27.春の夜風とムーンライト

 もうすぐ圭太朗が帰港、上陸する日。

 彼の休暇中の土日を使って、里見夫妻が面会を求めてきた。

 圭太朗は【 会いたくない 】と言っている。真田の叔父にもその気持ちは伝えていた。

 輝久叔父とは梓もこまめに連絡を取るようになっていた。『私もおなじ気持ちです。代理に弁護士を立てようとしているのですが、あちらのご夫妻がこのままでは記憶を戻した妻が終わることが出来ず、家庭の中も荒れてしまうので困ると言っている。
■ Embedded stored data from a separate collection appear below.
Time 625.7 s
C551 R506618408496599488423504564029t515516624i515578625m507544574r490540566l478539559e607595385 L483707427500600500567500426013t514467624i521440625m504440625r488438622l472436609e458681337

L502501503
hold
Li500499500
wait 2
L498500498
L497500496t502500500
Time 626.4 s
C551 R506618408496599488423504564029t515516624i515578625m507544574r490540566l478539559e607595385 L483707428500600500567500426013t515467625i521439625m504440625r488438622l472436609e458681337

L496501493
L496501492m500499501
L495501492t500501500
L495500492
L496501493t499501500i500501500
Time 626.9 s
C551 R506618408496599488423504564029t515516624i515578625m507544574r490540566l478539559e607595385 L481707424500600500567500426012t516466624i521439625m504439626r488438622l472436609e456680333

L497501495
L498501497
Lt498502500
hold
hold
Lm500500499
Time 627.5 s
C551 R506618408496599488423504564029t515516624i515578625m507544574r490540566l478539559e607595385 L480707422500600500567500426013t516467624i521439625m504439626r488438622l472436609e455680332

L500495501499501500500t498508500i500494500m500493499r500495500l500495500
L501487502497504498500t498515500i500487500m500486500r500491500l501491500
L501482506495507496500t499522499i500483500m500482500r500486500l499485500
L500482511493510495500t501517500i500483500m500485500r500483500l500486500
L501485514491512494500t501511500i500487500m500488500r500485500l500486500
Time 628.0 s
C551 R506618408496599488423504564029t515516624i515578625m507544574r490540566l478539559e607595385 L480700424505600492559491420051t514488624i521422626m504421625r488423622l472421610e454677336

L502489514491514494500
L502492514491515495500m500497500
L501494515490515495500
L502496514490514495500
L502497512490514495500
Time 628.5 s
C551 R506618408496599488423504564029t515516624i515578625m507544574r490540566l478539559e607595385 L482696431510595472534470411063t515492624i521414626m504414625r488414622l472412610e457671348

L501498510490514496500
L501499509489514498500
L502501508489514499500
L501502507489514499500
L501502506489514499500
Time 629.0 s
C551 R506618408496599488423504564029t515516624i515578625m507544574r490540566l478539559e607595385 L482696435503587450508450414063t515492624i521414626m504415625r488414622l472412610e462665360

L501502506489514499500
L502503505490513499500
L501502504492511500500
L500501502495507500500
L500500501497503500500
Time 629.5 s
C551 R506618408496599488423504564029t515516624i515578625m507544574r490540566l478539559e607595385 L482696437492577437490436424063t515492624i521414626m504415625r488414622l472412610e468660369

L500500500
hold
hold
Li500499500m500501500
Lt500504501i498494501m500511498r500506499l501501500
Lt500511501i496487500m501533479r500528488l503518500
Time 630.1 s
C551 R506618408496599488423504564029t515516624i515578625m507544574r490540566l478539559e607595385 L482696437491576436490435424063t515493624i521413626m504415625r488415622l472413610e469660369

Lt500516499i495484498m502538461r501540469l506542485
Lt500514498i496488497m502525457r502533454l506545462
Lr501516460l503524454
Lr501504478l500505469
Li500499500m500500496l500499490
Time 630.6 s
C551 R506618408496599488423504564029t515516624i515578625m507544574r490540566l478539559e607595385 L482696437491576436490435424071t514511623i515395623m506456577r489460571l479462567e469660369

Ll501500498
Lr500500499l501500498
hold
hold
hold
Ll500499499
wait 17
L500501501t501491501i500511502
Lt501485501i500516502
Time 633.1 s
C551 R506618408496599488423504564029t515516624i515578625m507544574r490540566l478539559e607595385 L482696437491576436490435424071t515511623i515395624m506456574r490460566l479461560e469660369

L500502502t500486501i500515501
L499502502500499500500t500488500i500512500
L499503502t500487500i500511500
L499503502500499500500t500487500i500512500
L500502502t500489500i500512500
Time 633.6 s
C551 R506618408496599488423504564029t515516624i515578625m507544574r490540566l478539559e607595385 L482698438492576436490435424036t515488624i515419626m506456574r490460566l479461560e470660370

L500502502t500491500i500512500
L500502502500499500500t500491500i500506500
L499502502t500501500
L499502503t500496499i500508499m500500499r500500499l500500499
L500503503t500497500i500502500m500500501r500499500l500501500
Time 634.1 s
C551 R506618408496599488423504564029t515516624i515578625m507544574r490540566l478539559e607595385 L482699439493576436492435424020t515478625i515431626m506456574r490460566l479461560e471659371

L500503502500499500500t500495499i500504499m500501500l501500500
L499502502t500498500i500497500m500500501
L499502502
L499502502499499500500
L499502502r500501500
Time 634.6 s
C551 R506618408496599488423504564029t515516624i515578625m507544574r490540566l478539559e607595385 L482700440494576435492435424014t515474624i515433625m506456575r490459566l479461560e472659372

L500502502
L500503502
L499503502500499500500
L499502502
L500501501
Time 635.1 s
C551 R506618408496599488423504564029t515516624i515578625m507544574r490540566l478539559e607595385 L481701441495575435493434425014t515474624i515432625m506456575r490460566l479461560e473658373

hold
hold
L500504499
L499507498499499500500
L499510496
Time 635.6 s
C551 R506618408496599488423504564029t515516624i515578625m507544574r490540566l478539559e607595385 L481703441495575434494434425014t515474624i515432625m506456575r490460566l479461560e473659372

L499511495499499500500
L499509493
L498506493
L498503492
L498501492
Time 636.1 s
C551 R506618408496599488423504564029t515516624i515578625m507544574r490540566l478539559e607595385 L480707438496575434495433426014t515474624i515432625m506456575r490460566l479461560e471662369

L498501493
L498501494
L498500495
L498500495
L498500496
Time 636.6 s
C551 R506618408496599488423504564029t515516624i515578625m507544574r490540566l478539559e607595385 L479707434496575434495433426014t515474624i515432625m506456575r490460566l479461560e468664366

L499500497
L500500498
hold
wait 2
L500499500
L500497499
私も腹に据えかねていますが、十八年の間、圭太朗がひとりで心の整理をつけるのにどれだけ時間がかかったかを知っているため、早く終わらせるためには面会したほうがいいのではないかと――不本意ですが圭太朗に勧めているよ』と教えてくれた。

 梓さんはどう思うかな。輝久叔父の問いかけに梓は『圭太朗さんの気持ちが第一。どうしても会いたくないならとそっとしてあげてほしいです。あちらのご夫妻のことなど私には関係ありません』、きっぱりと本心を告げた。輝久叔父がいう『早期解決』を望むなら、面会するのがいちばんというのは梓もわかる。本当はそれで早く決着がつくなら、梓も『会ってみたら』と圭太朗に言いたい。でもそれがすごく『軽い』ような気がした。こんなことから早く開放されたいのは梓の気持ち、でも圭太朗はもう『思い出したくないし、会いたくない』。また十八年前のあの時点に戻って怒り狂ったり腹を立てたり泣きたい気持ちになるのが、とても気力がいることなのだと思えたから。軽く勧められない。

【明後日、船長交代が夜になるけれど帰港するよ。はやく梓に会いたい】

 松山―小倉を航行している夜間に、遠い灯台の上に月が輝いている画像を送ってくれた。

【 宇部のあたりだよ 】

 梓のことを思ってその画像を送信してくれる。それだけで……。彼の広いベッドひとりでも、顔がほころぶ。心が安らいだ。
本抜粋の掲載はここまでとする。